Risks That Could Slow the Trajectory

  • Rising lot and material costs that compress builder margins
  • Skilled labor shortages that extend construction cycle times
  • Regulatory and permitting delays that push projects beyond original timelines
  • Uncertainty around housing policy and interest rate direction

For builders looking to navigate these conditions, learning how to read housing market data and navigate changing conditions with confidence provides a practical framework for decision-making.

Actionable Strategies for Builders in a Flat Starts Environment

Whether starts are flat, rising, or declining, builders who understand the data behind the headlines can make smarter operational decisions. The May report offers several lessons that apply regardless of where the market heads next.

Optimize Your Construction Pipeline

With 435,000 homes under construction, the immediate challenge is not a lack of work but efficient execution. Builders should focus on cycle time reduction through better trade coordination, materials management, and scheduling practices. Every week shaved off the construction cycle improves cash flow and reduces carrying costs.

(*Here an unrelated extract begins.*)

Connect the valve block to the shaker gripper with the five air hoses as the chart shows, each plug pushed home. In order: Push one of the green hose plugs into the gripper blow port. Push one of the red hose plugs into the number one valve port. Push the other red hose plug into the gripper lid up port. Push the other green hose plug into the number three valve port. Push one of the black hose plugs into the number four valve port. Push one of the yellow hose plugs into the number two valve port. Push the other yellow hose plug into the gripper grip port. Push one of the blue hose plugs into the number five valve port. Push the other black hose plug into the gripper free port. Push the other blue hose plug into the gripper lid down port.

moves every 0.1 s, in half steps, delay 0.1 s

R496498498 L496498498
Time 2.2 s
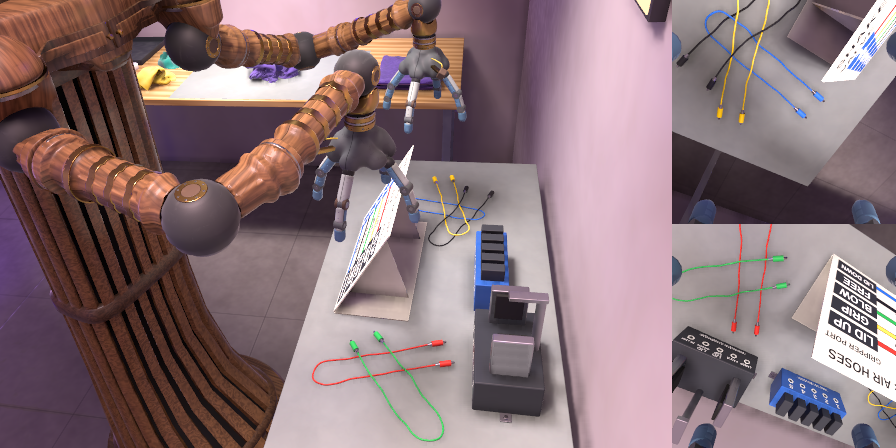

Use Data to Drive Land Acquisition Decisions

Flat monthly starts should not discourage land acquisition strategies. The year-over-year trend confirms a growing market. Builders should evaluate land deals based on long-term demographic trends and employment growth in their target markets rather than short-term monthly volatility in starts data.

Strengthen Trade Partner Relationships

The elevated construction pipeline means competition for skilled trades remains intense. Builders who invest in strong trade partnerships, reliable scheduling, and consistent work pipelines will have a competitive advantage in completing projects on time and on budget.

Monitor Forward-Looking Indicators

Housing starts are a lagging indicator in many respects. Builders should also track building permits, the NAHB Housing Market Index, mortgage application volumes, and local employment data to anticipate where starts may head in the coming quarters. Combining these signals provides a more complete picture than any single data point.

Flat starts in May are not a signal to retreat. They are a reminder that housing markets move in cycles, and successful builders are those who read the data correctly, plan for the long term, and execute consistently regardless of what any single monthly report shows.